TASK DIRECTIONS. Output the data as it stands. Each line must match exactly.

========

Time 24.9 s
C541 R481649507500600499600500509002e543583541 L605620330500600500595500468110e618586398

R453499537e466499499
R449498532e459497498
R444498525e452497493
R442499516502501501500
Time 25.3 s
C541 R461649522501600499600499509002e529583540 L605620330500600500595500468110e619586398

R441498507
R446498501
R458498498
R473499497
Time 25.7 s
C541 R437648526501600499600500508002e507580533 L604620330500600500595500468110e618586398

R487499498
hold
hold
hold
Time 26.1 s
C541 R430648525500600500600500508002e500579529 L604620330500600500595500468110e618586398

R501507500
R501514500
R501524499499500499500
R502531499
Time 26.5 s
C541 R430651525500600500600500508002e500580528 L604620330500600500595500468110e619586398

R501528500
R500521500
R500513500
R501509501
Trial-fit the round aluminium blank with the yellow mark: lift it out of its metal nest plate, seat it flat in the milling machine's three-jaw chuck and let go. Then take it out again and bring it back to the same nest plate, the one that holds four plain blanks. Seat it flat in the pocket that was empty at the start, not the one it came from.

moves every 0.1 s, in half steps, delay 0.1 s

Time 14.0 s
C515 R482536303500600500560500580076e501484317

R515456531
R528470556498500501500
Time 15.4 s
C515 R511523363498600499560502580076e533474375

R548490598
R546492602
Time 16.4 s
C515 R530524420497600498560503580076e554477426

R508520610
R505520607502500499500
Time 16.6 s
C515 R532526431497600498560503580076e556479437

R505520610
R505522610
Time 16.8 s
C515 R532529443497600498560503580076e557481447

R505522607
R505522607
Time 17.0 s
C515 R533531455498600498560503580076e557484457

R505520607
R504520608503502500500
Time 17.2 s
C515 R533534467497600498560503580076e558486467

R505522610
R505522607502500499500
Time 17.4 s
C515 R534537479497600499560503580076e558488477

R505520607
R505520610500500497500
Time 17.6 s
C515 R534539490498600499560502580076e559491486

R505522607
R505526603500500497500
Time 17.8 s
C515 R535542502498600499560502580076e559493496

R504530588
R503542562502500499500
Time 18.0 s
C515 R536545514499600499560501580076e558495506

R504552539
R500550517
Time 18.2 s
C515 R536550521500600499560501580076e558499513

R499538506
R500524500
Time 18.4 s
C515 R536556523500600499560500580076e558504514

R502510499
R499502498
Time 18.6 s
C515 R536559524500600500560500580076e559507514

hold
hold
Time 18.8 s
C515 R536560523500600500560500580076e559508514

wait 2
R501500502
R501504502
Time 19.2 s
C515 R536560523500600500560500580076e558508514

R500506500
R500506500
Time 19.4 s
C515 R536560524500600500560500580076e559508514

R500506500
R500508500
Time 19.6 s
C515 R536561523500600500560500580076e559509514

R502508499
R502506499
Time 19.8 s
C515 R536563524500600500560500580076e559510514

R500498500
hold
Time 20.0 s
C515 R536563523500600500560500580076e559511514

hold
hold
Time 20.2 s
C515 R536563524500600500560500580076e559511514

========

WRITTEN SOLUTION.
Time 24.9 s
C541 R481649507500600499600500509002e543583541 L605620330500600500595500468110e618586398

R453499537e466499499
R449498532e459497498
R444498525e452497493
R442499516502501501500
Time 25.3 s
C541 R461649522501600499600499509002e529583540 L605620330500600500595500468110e619586398

R441498507
R446498501
R458498498
R473499497
Time 25.7 s
C541 R437648526501600499600500508002e507580533 L604620330500600500595500468110e618586398

R487499498
hold
hold
hold
Time 26.1 s
C541 R430648525500600500600500508002e500579529 L604620330500600500595500468110e618586398

R501507500
R501514500
R501524499499500499500
R502531499
Time 26.5 s
C541 R430651525500600500600500508002e500580528 L604620330500600500595500468110e619586398

R501528500
R500521500
R500513500
R501509501
Trial-fit the round aluminium blank with the yellow mark: lift it out of its metal nest plate, seat it flat in the milling machine's three-jaw chuck and let go. Then take it out again and bring it back to the same nest plate, the one that holds four plain blanks. Seat it flat in the pocket that was empty at the start, not the one it came from.

moves every 0.1 s, in half steps, delay 0.1 s

Time 14.0 s
C515 R482536303500600500560500580076e501484317

R515456531
R528470556498500501500
Time 15.4 s
C515 R511523363498600499560502580076e533474375

R548490598
R546492602
Time 16.4 s
C515 R530524420497600498560503580076e554477426

R508520610
R505520607502500499500
Time 16.6 s
C515 R532526431497600498560503580076e556479437

R505520610
R505522610
Time 16.8 s
C515 R532529443497600498560503580076e557481447

R505522607
R505522607
Time 17.0 s
C515 R533531455498600498560503580076e557484457

R505520607
R504520608503502500500
Time 17.2 s
C515 R533534467497600498560503580076e558486467

R505522610
R505522607502500499500
Time 17.4 s
C515 R534537479497600499560503580076e558488477

R505520607
R505520610500500497500
Time 17.6 s
C515 R534539490498600499560502580076e559491486

R505522607
R505526603500500497500
Time 17.8 s
C515 R535542502498600499560502580076e559493496

R504530588
R503542562502500499500
Time 18.0 s
C515 R536545514499600499560501580076e558495506

R504552539
R500550517
Time 18.2 s
C515 R536550521500600499560501580076e558499513

R499538506
R500524500
Time 18.4 s
C515 R536556523500600499560500580076e558504514

R502510499
R499502498
Time 18.6 s
C515 R536559524500600500560500580076e559507514

hold
hold
Time 18.8 s
C515 R536560523500600500560500580076e559508514

wait 2
R501500502
R501504502
Time 19.2 s
C515 R536560523500600500560500580076e558508514

R500506500
R500506500
Time 19.4 s
C515 R536560524500600500560500580076e559508514

R500506500
R500508500
Time 19.6 s
C515 R536561523500600500560500580076e559509514

R502508499
R502506499
Time 19.8 s
C515 R536563524500600500560500580076e559510514

R500498500
hold
Time 20.0 s
C515 R536563523500600500560500580076e559511514

hold
hold
Time 20.2 s
C515 R536563524500600500560500580076e559511514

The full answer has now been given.